CABO POLONIO.- Si no fuera por los teros que al atardecer ensayan vuelos rasantes como jets enojados sobre las cabezas de las personas, uno podría pensar que Cabo Polonio es un paraíso. Aunque tenga un solo árbol y no haya luz ni agua corriente. Las puestas de sol son largas y dan luces insólitas, con colores que no tienen nombre. Los tres o cuatro barcos de pescadores descansan hasta mañana sobre la arena clara y la ropa tendida en los patios de las casas está siempre a punto de remontar vuelo. Pantalones, blusas y sábanas pelean con el viento como barriletes descarriados. El faro guiña su ojo enorme a partir de las ocho y media. Todo es romántico y perfecto. Salvo los teros.

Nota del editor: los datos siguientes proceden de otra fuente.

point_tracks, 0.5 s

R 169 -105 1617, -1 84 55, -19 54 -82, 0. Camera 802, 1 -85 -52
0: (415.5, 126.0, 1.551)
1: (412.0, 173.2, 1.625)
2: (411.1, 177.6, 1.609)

Geográficamente, Cabo Polonio es una península rocosa que se mete en el mar bravo del este uruguayo. El nombre es en honor al capitán de uno de los ocho barcos que naufragaron cerca de esta costa difícil. Algunos pobladores creen que en realidad los naufragios eran provocados, para cobrar los seguros. Otros dicen que hay oro allí abajo, cerca de las tres islas que están enfrente. Este es un lugar donde circulan las historias.

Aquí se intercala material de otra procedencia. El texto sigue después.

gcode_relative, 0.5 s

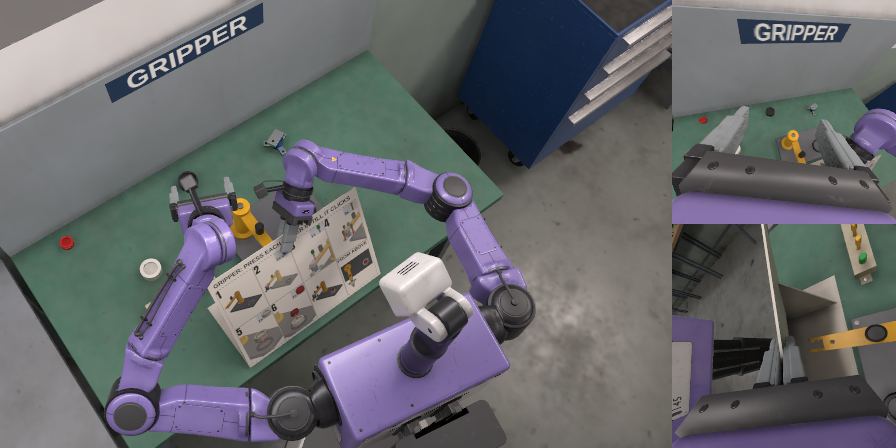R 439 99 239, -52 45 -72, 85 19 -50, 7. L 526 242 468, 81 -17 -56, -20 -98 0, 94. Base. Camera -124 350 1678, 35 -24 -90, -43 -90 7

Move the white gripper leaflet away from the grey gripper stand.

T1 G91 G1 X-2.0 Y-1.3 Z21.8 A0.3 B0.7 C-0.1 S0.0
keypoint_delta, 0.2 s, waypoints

Durante el año viven unas setenta personas. Hay una escuelita rural con trece chicos y un hombre con boina vasca que se llama Manuel Da Costa y llega de vez en cuando en un carro a vender leche. La gente sale de sus guaridas con un recipiente en la mano. El litro cuesta diez pesos uruguayos (menos de cincuenta centavos). Chela, la señora de los panes, la usa para hacer masas, que después vende a los turistas.

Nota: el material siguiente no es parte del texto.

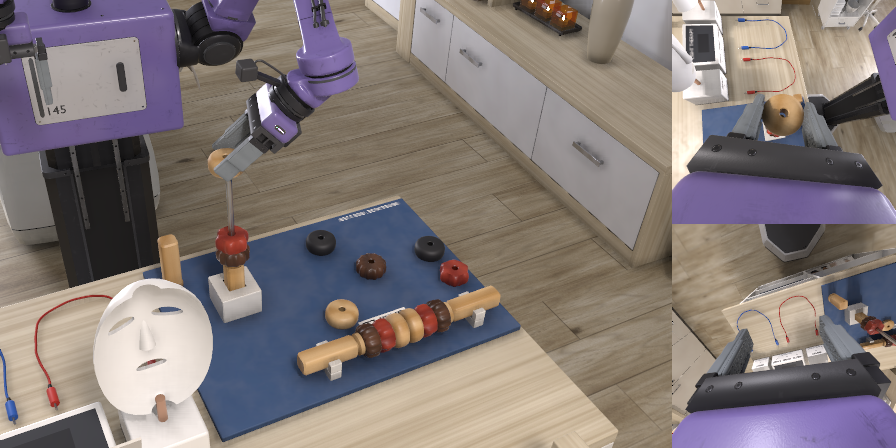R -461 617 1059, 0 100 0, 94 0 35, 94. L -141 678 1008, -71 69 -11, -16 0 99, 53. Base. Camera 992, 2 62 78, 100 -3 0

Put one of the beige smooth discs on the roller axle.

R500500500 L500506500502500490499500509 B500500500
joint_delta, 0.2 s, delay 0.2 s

Aunque no es una isla, Polonio vive aislado. Está a ocho km de la ruta 10, transitables en 4x4 o a caballo porque son de pura arena. Desde hace unos años no se permite ingresar con vehículo propio. Hay que dejarlo en un estacionamiento y subirse a un camión (Agencia El Paraíso, 0470-5386), que por poco menos de tres dólares llega al pueblo, levemente elevado sobre una colina verde. Hay quienes se animan a caminarlos, ¡con mochila! Tom Ackerman, suizo, de 19 años, es un ejemplo.

¿Cómo es que sólo viven setenta personas y cada vez hay más casas? Simple. El resto son inversiones, porque en temporada Polonio arde de turistas. Son casas desocupadas la mayor parte del año, que en temporada se alquilan. Algunos vienen a pasar el día, pero muchos se quedan diez o quince en un ranchito. Enero, por ejemplo, ya está completo. Nela Veiga tiene las llaves de varias y previene: "Que no se moleste la gente en intentarlo: no queda nada. Para febrero, puede ser...".

En enero o febrero, el que aparezca por aquí debe saberlo: los teros son cosa seria. Y también son muchos. Tienen nidos en varios puntos del pueblo y cuando uno pasa cerca, ellos arremeten contra uno. Hasta llegan a dar un aletazo de advertencia. Recuerdo de vacaciones.

Las andanzas de El Zorro

Conversar con los nativos es un viaje dentro del viaje de veraneo: de dónde son, cómo llegaron, cómo es vivir en esta isla rodeada de tierra. Un ejemplo (de los sesenta o setenta que existen): Juan Veiga, El Zorro, tiene 81 años y una despensa. Hoy vende huevos y aspirinas y queso, pero primero fue pescador y después, a mediados de los años 50, se dedicó a matar lobos a garrotazos. Tan crudo como suena. En Cabo Polonio había una planta faenadora, que hoy está abandonada. En la zona, de Valizas a Polonio, eran 22 faeneros. Hasta 1991, cuando se dejó de matar. "Le sacábamos la piel, el aceite y los órganos genitales. Alemania era el mayor comprador y los órganos iban para China. Parece que son afrodisíacos", recuerda Veiga.

Ya le hicieron muchas notas y le sacaron muchas fotos. Sabe posar y contestar. Cuenta que no cualquiera puede hacer un trabajo así, que hay que tener una personalidad especial para pelear con un lobo que debe pesar 500 kilos.